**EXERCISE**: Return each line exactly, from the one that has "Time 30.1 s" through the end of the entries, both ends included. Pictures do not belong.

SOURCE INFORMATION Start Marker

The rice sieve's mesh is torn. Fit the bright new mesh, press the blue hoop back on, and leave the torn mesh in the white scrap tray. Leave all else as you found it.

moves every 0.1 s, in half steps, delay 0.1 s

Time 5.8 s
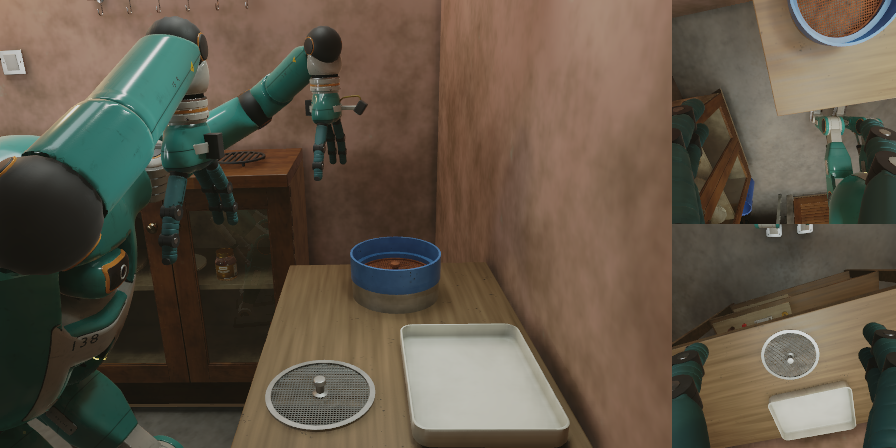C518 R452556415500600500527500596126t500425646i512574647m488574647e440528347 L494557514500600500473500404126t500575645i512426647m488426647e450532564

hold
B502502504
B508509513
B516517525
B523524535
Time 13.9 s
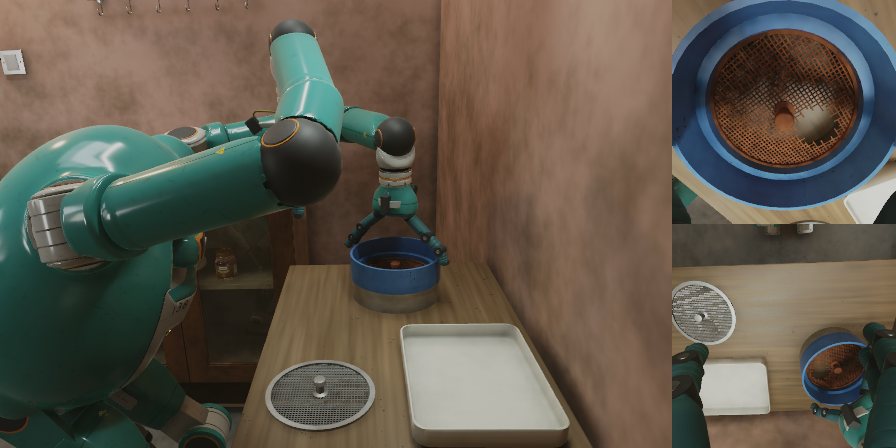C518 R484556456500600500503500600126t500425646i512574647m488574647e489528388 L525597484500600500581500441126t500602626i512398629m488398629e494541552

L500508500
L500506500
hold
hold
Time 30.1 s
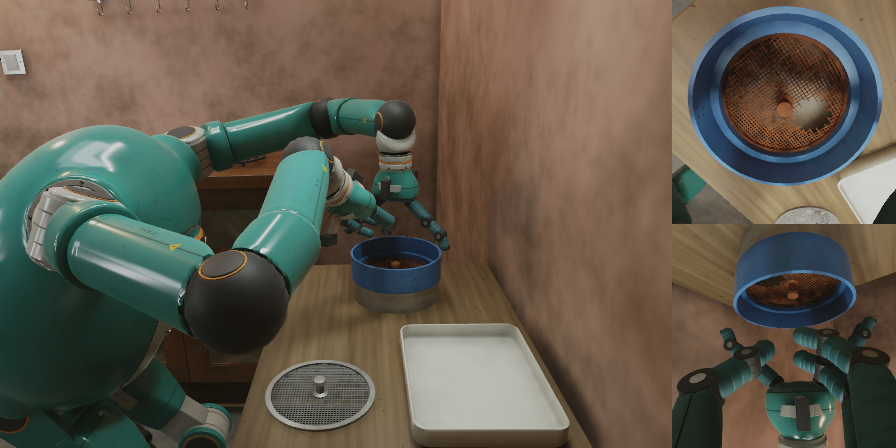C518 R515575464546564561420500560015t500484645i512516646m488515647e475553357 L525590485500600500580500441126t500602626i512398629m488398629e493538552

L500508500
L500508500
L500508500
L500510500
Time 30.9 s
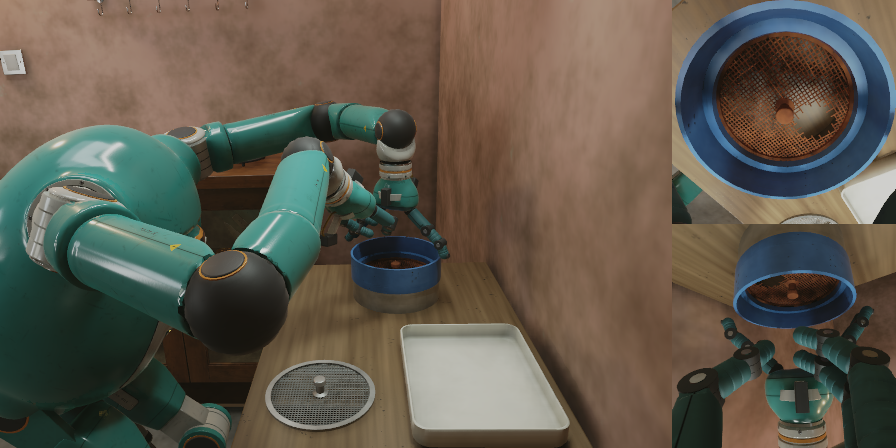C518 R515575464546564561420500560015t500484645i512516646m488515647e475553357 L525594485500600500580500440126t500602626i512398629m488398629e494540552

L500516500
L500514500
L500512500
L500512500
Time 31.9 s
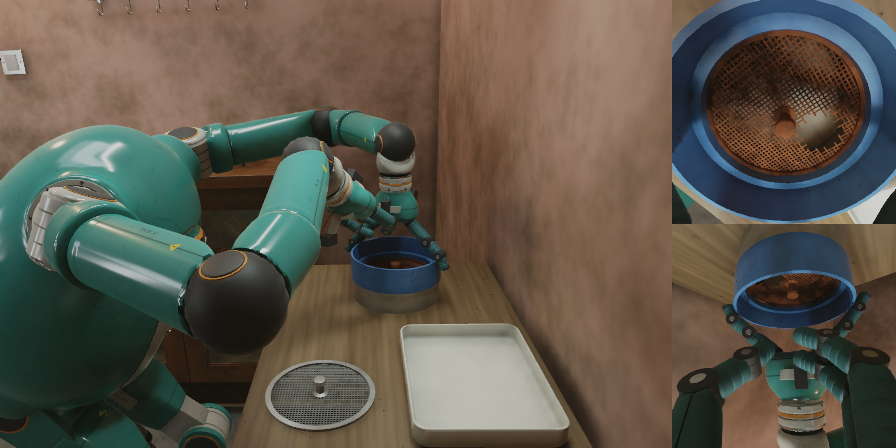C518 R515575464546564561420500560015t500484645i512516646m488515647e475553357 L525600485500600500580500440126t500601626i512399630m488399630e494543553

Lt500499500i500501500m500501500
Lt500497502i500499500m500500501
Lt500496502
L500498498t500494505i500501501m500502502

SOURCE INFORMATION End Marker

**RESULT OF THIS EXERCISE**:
Time 30.1 s
C518 R515575464546564561420500560015t500484645i512516646m488515647e475553357 L525590485500600500580500441126t500602626i512398629m488398629e493538552

L500508500
L500508500
L500508500
L500510500
Time 30.9 s
C518 R515575464546564561420500560015t500484645i512516646m488515647e475553357 L525594485500600500580500440126t500602626i512398629m488398629e494540552

L500516500
L500514500
L500512500
L500512500
Time 31.9 s
C518 R515575464546564561420500560015t500484645i512516646m488515647e475553357 L525600485500600500580500440126t500601626i512399630m488399630e494543553

Lt500499500i500501500m500501500
Lt500497502i500499500m500500501
Lt500496502
L500498498t500494505i500501501m500502502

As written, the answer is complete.